To check for renal insufficiency and ward off complications, such as lactic acidosis, I calculate the creatinine clearance of my diabetic patients taking metformin (Glucophage). At what creatinine clearance should I discontinue the medication? Does this value vary with gender or age?
—Ivanka Vassileva, MD, Lawton, Okla.
Clinicians are now being forced to navigate through often contradictory advice regarding the use of metformin. On a positive note, metformin monotherapy may decrease MI and death in overweight or obese diabetics (Cochrane Database Syst Rev. 2005;[3]:CD002966). And, in the appropriate patient, the risk of lactic acidosis may actually be quite low—in fact no worse than placebo (Cochrane Database Syst Rev. 2002;[2]:CD002967). The aforementioned salutary effects are often countered by literature suggesting that metformin continues to be “inappropriately” prescribed in many patients with absolute or relative contraindications (JAMA. 2002;19:2504-2505). These so-called inappropriate prescriptions took place in patients with congestive heart failure, renal insufficiency, or both.

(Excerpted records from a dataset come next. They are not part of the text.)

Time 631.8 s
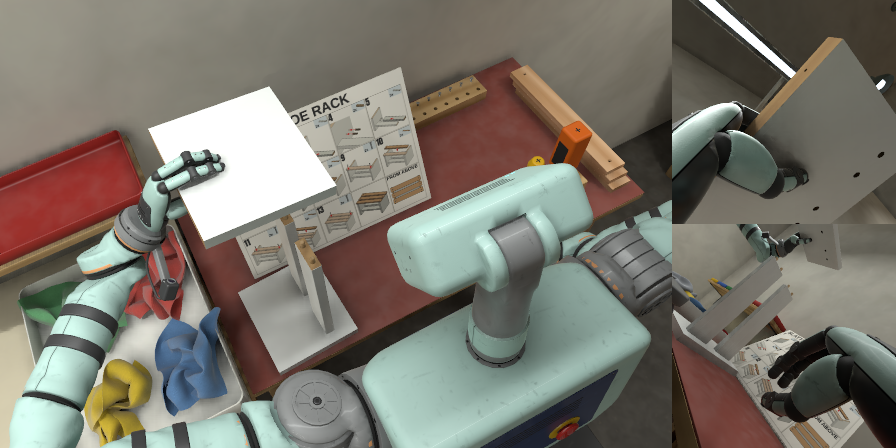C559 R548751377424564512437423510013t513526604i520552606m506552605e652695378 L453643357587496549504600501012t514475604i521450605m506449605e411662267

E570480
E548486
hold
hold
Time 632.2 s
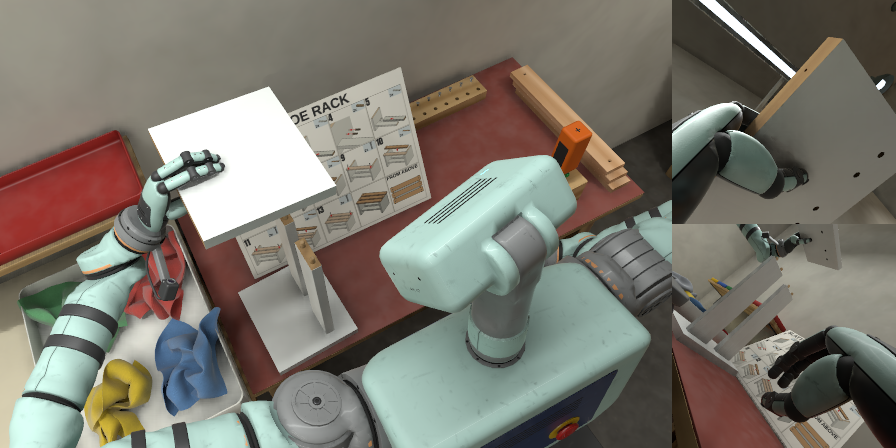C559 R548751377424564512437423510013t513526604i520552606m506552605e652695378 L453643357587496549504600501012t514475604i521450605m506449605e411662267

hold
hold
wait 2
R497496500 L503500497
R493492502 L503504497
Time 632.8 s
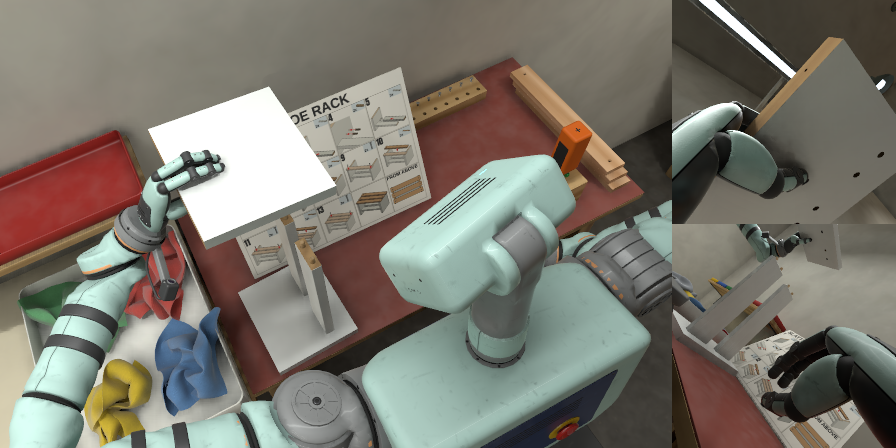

The confusion results not just from metformin’s purported benefits vs. its feared complications and misuse, but also from the vagueness of published contraindications. Specifically, while most sources list clear serum creatinine cutoffs (>1.4 mg/dL in women and >1.5 in men), none lists creatinine clearance values below which the drug is contraindicated. Instead terms such as “renal disease,” “renal dysfunction,” or “abnormal creatinine clearance” are used (Metformin package insert, BMJ. 2003;326:4-5). This distinction may be particularly difficult in the elderly who at baseline may have higher rates of renal insufficiency and normal serum creatinine with abnormal creatinine clearances. In patients older than 80, for example, the package insert suggests that the drug should not be used unless the creatinine clearance is normal. It’s worth noting that in healthy subjects, the peak serum concentration of metformin rises precipitously as creatinine clearance falls below 60 mL/min.